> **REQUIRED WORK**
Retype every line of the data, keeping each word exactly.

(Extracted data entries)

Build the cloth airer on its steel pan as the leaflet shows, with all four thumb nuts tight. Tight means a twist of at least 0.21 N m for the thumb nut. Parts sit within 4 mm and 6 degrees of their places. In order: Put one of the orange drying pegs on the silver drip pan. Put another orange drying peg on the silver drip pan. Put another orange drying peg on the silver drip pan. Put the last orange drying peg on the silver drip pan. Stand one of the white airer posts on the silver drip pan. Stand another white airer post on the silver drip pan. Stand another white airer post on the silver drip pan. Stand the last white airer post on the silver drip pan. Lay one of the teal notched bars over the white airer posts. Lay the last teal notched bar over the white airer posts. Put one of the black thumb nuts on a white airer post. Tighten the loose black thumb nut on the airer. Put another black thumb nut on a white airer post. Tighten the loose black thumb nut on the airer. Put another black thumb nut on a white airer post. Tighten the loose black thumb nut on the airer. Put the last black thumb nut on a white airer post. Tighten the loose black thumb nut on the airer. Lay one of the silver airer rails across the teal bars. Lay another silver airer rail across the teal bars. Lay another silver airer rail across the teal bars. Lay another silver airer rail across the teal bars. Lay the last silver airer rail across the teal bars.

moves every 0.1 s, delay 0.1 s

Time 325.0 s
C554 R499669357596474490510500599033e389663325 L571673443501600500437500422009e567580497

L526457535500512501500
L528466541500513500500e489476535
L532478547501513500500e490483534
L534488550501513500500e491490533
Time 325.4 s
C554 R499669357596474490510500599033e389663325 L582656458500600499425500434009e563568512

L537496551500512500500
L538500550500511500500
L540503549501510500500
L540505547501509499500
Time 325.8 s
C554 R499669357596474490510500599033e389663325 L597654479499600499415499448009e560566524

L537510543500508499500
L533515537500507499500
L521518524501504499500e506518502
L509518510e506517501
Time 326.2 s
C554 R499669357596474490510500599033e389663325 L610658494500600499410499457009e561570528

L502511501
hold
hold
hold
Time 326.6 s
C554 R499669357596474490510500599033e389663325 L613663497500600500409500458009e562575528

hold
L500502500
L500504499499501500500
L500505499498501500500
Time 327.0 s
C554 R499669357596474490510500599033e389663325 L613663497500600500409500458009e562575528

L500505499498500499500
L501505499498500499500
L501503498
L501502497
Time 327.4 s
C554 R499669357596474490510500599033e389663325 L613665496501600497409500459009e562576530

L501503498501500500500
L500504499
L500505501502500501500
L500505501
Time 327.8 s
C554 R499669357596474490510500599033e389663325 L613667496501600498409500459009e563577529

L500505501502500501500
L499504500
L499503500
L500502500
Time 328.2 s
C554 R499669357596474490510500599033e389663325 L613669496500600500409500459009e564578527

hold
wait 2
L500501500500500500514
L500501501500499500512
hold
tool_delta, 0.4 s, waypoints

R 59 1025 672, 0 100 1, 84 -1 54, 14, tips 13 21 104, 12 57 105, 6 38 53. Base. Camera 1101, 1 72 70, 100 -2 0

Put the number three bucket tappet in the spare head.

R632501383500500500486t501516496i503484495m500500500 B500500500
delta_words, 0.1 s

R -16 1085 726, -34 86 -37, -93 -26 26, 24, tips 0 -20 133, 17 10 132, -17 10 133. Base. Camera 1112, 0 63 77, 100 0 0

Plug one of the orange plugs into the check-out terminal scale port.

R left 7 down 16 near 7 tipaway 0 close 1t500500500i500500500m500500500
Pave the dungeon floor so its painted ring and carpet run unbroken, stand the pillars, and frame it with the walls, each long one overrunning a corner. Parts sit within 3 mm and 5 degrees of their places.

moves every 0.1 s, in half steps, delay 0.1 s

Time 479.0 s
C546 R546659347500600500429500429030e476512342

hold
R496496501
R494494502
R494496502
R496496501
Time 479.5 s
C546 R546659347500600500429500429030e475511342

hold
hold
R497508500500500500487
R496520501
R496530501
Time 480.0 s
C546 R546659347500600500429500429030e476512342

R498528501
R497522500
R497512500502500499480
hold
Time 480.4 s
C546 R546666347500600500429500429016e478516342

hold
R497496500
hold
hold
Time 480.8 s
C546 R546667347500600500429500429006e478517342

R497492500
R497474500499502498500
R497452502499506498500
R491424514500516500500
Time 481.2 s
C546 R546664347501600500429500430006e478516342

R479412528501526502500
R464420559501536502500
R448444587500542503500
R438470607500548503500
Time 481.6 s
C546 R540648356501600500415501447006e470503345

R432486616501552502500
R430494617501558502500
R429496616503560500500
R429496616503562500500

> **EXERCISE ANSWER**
Build the cloth airer on its steel pan as the leaflet shows, with all four thumb nuts tight. Tight means a twist of at least 0.21 N m for the thumb nut. Parts sit within 4 mm and 6 degrees of their places. In order: Put one of the orange drying pegs on the silver drip pan. Put another orange drying peg on the silver drip pan. Put another orange drying peg on the silver drip pan. Put the last orange drying peg on the silver drip pan. Stand one of the white airer posts on the silver drip pan. Stand another white airer post on the silver drip pan. Stand another white airer post on the silver drip pan. Stand the last white airer post on the silver drip pan. Lay one of the teal notched bars over the white airer posts. Lay the last teal notched bar over the white airer posts. Put one of the black thumb nuts on a white airer post. Tighten the loose black thumb nut on the airer. Put another black thumb nut on a white airer post. Tighten the loose black thumb nut on the airer. Put another black thumb nut on a white airer post. Tighten the loose black thumb nut on the airer. Put the last black thumb nut on a white airer post. Tighten the loose black thumb nut on the airer. Lay one of the silver airer rails across the teal bars. Lay another silver airer rail across the teal bars. Lay another silver airer rail across the teal bars. Lay another silver airer rail across the teal bars. Lay the last silver airer rail across the teal bars.

moves every 0.1 s, delay 0.1 s

Time 325.0 s
C554 R499669357596474490510500599033e389663325 L571673443501600500437500422009e567580497

L526457535500512501500
L528466541500513500500e489476535
L532478547501513500500e490483534
L534488550501513500500e491490533
Time 325.4 s
C554 R499669357596474490510500599033e389663325 L582656458500600499425500434009e563568512

L537496551500512500500
L538500550500511500500
L540503549501510500500
L540505547501509499500
Time 325.8 s
C554 R499669357596474490510500599033e389663325 L597654479499600499415499448009e560566524

L537510543500508499500
L533515537500507499500
L521518524501504499500e506518502
L509518510e506517501
Time 326.2 s
C554 R499669357596474490510500599033e389663325 L610658494500600499410499457009e561570528

L502511501
hold
hold
hold
Time 326.6 s
C554 R499669357596474490510500599033e389663325 L613663497500600500409500458009e562575528

hold
L500502500
L500504499499501500500
L500505499498501500500
Time 327.0 s
C554 R499669357596474490510500599033e389663325 L613663497500600500409500458009e562575528

L500505499498500499500
L501505499498500499500
L501503498
L501502497
Time 327.4 s
C554 R499669357596474490510500599033e389663325 L613665496501600497409500459009e562576530

L501503498501500500500
L500504499
L500505501502500501500
L500505501
Time 327.8 s
C554 R499669357596474490510500599033e389663325 L613667496501600498409500459009e563577529

L500505501502500501500
L499504500
L499503500
L500502500
Time 328.2 s
C554 R499669357596474490510500599033e389663325 L613669496500600500409500459009e564578527

hold
wait 2
L500501500500500500514
L500501501500499500512
hold
tool_delta, 0.4 s, waypoints

R 59 1025 672, 0 100 1, 84 -1 54, 14, tips 13 21 104, 12 57 105, 6 38 53. Base. Camera 1101, 1 72 70, 100 -2 0

Put the number three bucket tappet in the spare head.

R632501383500500500486t501516496i503484495m500500500 B500500500
delta_words, 0.1 s

R -16 1085 726, -34 86 -37, -93 -26 26, 24, tips 0 -20 133, 17 10 132, -17 10 133. Base. Camera 1112, 0 63 77, 100 0 0

Plug one of the orange plugs into the check-out terminal scale port.

R left 7 down 16 near 7 tipaway 0 close 1t500500500i500500500m500500500
Pave the dungeon floor so its painted ring and carpet run unbroken, stand the pillars, and frame it with the walls, each long one overrunning a corner. Parts sit within 3 mm and 5 degrees of their places.

moves every 0.1 s, in half steps, delay 0.1 s

Time 479.0 s
C546 R546659347500600500429500429030e476512342

hold
R496496501
R494494502
R494496502
R496496501
Time 479.5 s
C546 R546659347500600500429500429030e475511342

hold
hold
R497508500500500500487
R496520501
R496530501
Time 480.0 s
C546 R546659347500600500429500429030e476512342

R498528501
R497522500
R497512500502500499480
hold
Time 480.4 s
C546 R546666347500600500429500429016e478516342

hold
R497496500
hold
hold
Time 480.8 s
C546 R546667347500600500429500429006e478517342

R497492500
R497474500499502498500
R497452502499506498500
R491424514500516500500
Time 481.2 s
C546 R546664347501600500429500430006e478516342

R479412528501526502500
R464420559501536502500
R448444587500542503500
R438470607500548503500
Time 481.6 s
C546 R540648356501600500415501447006e470503345

R432486616501552502500
R430494617501558502500
R429496616503560500500
R429496616503562500500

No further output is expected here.